What I Wanted Instead
The idea behind Moni Proxy started as a selfish wish: I wanted to capture and read HTTPS traffic on the device itself, with no computer in the loop. No Wi-Fi proxy host to set, no shared network, no desktop app running. Just open an app on the phone, start capturing, and see everything.
That's what it does now. It runs a local proxy on the device using the platform's VPN and certificate APIs. You install it, trust the certificate once, hit Start, and every HTTPS request your apps make shows up decrypted — full URL, method, headers, query parameters, request body, and the response, all on the phone. Everything stays local; the traffic never leaves the device.
Going back to that checkout bug: with on-device capture, the whole investigation collapses to one step. Open the failing screen, look at the pricing request, read the response, and see the field that's a string when it should be a number. Four days becomes four minutes.
Reproducing on Demand, Not by Luck
Seeing the traffic solves half the problem. The other half is reproducing the failure reliably so you can verify the fix. This is where reading isn't enough — you need to control the response.

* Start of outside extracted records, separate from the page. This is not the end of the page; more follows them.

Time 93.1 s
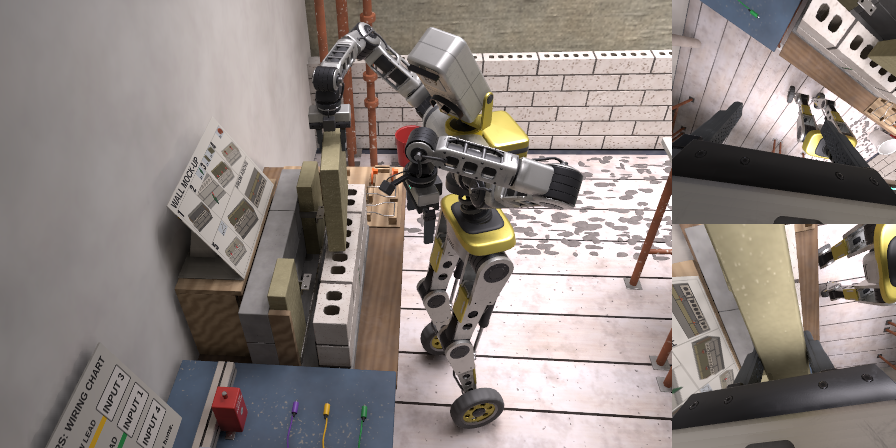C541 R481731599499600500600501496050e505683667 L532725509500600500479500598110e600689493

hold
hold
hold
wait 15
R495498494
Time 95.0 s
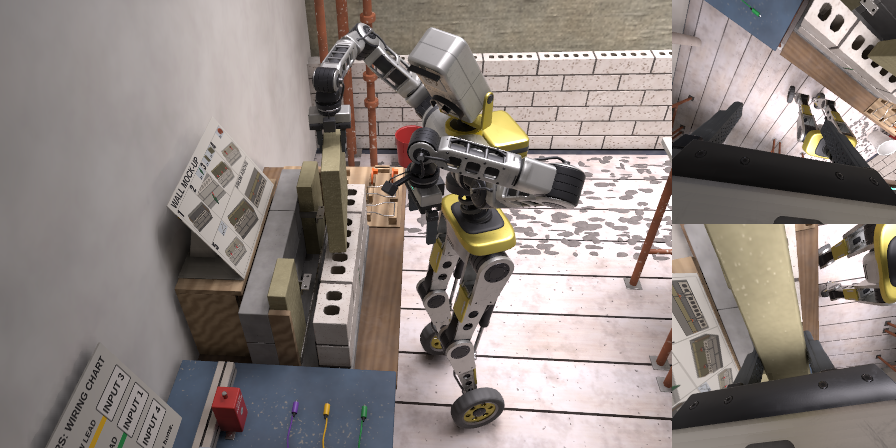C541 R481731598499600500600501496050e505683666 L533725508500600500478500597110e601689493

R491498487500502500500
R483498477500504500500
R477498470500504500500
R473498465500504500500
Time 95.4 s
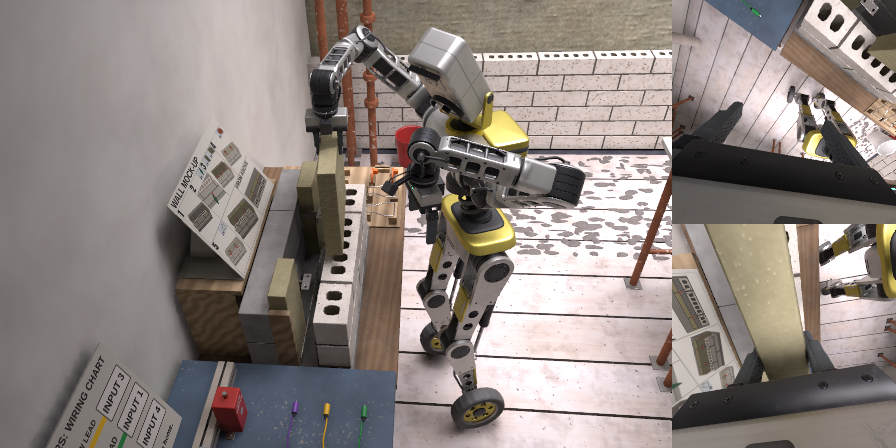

That's why Moni Proxy also lets you mock and rewrite. Once you know a malformed response causes the blank screen, you can create a rule that returns exactly that malformed response on demand, every time, and watch the app fail predictably. Then you fix the parsing, flip the mock off, and confirm. No more waiting for the bug to randomly reappear. If you want the full walkthrough, we wrote a guide on how to mock API responses on mobile.
This turns the worst kind of bug — intermittent, data-dependent, "works on my machine" — into something you can recreate at will. And recreating it at will is the entire game. A bug you can reproduce on demand is a bug you can fix and verify in one sitting.
It's Not Just an iOS Problem
Everything above applies equally across platforms, because the network layer doesn't care what language your app is written in. The same approach works whether you're debugging native iOS, Android, Flutter, or React Native — they all send standard HTTPS, and capturing on-device shows the real wire traffic for all of them.
If you want the platform-specific steps, we have walkthroughs for capturing HTTPS traffic on iPhone, on Android, debugging Flutter API calls, and React Native network requests.
The Real Goal: Shorten the Loop
I didn't build Moni Proxy to replace desktop proxies — they're great tools and plenty of teams will keep using them. I built it because the most expensive bugs are the ones nobody can see, and the fastest way to see them is on the device where they happen, with zero setup standing in the way.
Mobile bugs take days to reproduce when you're debugging blind. The moment you can read the traffic and reproduce the failure on demand, "sometimes" stops being a mystery and starts being a one-line fix. That's the whole point.
Frequently Asked Questions
Why do mobile bugs take so long to reproduce?
Because the hard ones live in the network layer — a missing auth header, an unexpected response shape, or edge-case data — and HTTPS traffic is encrypted and normally invisible on the device. Without seeing the real request and response, teams debug blind with screenshots and guesswork, which stretches the loop to days.
How can I reproduce a mobile API bug faster?
Capture the device's HTTPS traffic to see the exact request and response, then mock or rewrite the response to recreate the failing state on demand. Doing this on-device with Moni Proxy removes the desktop proxy setup and turns a multi-day hunt into a few minutes.